Hospital workers transport the bags to patients’ rooms.
System strained
On June 12, Maria Minemyer bore her seventh child, a girl named Ella, at Jennie Stuart. Minemyer unexpectedly needed a cesarean section, and within 20 minutes after the birth, she started bleeding ceaselessly, she said.
Minemyer had a clotting disorder. Medical staff knocked her out with drugs and started operating.
Meanwhile, staff at the blood center looked up everyone in their donor database who had type A-negative blood. They asked these donors to come in and replenish their supply.
State troopers rushed the newly tested blood to Jennie Stuart, where nurses had at least six needles in Minemyer’s body to replenish the blood that continued to pour out of her.
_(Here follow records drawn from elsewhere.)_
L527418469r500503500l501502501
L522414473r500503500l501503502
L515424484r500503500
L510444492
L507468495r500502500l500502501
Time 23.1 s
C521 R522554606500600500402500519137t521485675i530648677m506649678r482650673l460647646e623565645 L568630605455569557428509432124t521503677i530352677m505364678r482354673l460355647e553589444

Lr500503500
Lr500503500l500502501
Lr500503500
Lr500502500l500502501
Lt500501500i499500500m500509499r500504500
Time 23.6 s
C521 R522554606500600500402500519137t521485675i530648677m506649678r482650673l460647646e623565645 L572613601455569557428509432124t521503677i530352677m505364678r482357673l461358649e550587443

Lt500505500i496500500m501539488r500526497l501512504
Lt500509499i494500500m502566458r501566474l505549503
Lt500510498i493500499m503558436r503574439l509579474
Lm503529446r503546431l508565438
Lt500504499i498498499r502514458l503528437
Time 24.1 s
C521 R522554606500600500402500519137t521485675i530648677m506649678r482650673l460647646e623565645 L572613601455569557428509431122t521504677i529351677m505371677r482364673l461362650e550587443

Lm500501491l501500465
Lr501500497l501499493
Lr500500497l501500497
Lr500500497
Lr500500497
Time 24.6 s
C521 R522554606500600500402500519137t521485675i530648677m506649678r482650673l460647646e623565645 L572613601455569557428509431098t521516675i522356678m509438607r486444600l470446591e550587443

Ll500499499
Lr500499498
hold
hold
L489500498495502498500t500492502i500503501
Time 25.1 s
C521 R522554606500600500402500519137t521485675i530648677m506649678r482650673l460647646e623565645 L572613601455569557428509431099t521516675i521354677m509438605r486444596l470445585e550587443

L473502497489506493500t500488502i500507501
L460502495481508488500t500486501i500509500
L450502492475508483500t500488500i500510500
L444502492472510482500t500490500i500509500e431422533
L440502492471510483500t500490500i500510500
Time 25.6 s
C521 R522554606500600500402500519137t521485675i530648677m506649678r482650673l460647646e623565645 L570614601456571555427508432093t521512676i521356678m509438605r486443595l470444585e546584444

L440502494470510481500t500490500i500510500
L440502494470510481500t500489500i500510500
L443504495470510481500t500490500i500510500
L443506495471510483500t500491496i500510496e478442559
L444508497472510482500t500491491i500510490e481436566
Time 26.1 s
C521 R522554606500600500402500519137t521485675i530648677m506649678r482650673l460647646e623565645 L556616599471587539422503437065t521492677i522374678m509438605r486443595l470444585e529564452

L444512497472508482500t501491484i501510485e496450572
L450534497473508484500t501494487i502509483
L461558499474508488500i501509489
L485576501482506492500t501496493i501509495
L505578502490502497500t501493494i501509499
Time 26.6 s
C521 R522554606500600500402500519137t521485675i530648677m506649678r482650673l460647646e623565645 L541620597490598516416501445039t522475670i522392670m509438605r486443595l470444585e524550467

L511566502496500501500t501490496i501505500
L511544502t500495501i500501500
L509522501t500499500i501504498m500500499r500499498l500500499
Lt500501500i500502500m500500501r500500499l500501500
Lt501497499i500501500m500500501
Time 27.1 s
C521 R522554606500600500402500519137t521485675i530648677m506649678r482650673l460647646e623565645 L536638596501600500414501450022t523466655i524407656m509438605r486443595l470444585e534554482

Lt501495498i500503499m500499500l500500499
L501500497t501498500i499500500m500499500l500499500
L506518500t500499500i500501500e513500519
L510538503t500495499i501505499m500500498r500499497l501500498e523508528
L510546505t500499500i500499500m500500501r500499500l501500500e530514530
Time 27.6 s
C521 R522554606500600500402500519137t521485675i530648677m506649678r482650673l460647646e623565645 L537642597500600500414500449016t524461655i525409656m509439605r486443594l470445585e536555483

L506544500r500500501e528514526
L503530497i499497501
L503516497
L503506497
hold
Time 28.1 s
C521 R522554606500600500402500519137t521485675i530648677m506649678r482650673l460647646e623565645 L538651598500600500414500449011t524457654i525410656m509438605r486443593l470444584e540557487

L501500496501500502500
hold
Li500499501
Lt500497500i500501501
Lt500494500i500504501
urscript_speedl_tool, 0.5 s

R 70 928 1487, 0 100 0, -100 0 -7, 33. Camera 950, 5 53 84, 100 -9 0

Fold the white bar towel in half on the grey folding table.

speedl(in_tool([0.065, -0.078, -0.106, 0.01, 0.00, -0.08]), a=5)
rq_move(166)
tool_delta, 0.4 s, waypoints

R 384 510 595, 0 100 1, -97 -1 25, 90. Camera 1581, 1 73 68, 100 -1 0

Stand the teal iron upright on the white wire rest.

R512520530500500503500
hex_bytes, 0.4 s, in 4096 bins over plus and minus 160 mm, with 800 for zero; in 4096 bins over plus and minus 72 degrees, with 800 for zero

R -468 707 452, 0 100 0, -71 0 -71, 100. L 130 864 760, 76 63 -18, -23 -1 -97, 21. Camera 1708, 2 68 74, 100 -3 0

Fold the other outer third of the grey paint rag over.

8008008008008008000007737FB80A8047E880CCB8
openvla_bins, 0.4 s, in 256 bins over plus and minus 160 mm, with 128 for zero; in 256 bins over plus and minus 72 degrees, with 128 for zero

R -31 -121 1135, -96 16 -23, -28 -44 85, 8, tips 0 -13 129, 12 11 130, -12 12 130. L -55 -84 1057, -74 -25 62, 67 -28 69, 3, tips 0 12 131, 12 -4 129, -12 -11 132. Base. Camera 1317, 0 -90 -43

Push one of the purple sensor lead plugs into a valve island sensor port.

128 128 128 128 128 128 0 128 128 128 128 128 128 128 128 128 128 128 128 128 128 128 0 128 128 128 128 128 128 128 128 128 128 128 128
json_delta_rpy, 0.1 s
Because they already had a donation campaign in Owensboro that week, they never ran out of A-negative.
After seven unconscious days, Minemyer awoke and learned she’d received five surgeries and 157 units of blood, counting the platelets that helped her blood resume clotting.
She feels almost as healthy and vigorous as before.
“It’s almost hard to comprehend that much blood,” she said Thursday. “I’m just thankful that there were people who donated and that it was available.”
Shively doubts few patients ever consider this.
“They just know, if they go to the hospital, there it is,” she said.